Something’s wrong here, Kate had time to think. Something is very, very wrong…
Though he was still breathing hard, Todd straightened up and began m
oving farther down the road. “Come on. We can’t stop now.”
Kate lifted the torch above her head and gripped Meg’s hand. It felt limp and lifeless; the girl was no doubt shocked into immobility by what she’d just witnessed happen to her brother. Kate tugged her through the icy streets, close on Todd’s heels.
“Where are we going?” Kate called to him. Before Todd could answer, she looked over at Meg. “Where do you think we should go? Where would be safe?”
The girl only stared at her without expression. She was still in shock.
“When I was up in the bell tower,” Todd said, “I saw a fire hall and a police station up this road. I don’t know the condition they’re in but we need to—”

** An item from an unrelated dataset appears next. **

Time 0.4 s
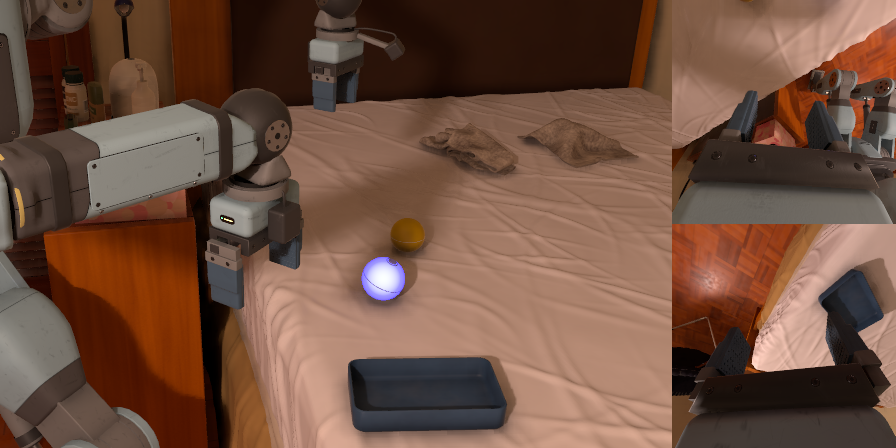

A mound of snow burst up from the ground along the shoulder, showering the night in white crystals. A lion’s roar shook Kate to the marrow of her bones and she nearly dropped the torch. The snow rose up and towered over them, three stories high, undulating like the segmented body of a worm. A blade of ice protruded from it and reared up—
Kate charged forward and drove the torch into the wall of snow. She had expected the flame to immediately extinguish upon impact, but instead the snow solidified and turned the color of a catfish. Kate could make out the vague suggestion of a rib cage and, beneath the translucent scurf, the throb of a white light at the center of the being. The flame ignited its flesh and the creature emitted a bone-numbing shriek that shook the tops of the nearby pines. Then it folded in on itself and scattered in a cloud of sparkling mist across the snowy ground.
Todd could only stare at the space where the creature had been just a moment ago. It looked like he was holding his breath.
Kate put a hand on his shoulder. “It’s okay,” she said, though she thought her voice sounded too nervous and uncertain. “We’re okay.”
“Right,” he said, nodding without really hearing her. “Right…”
She pushed him forward. “I’m right behind you,” she told him.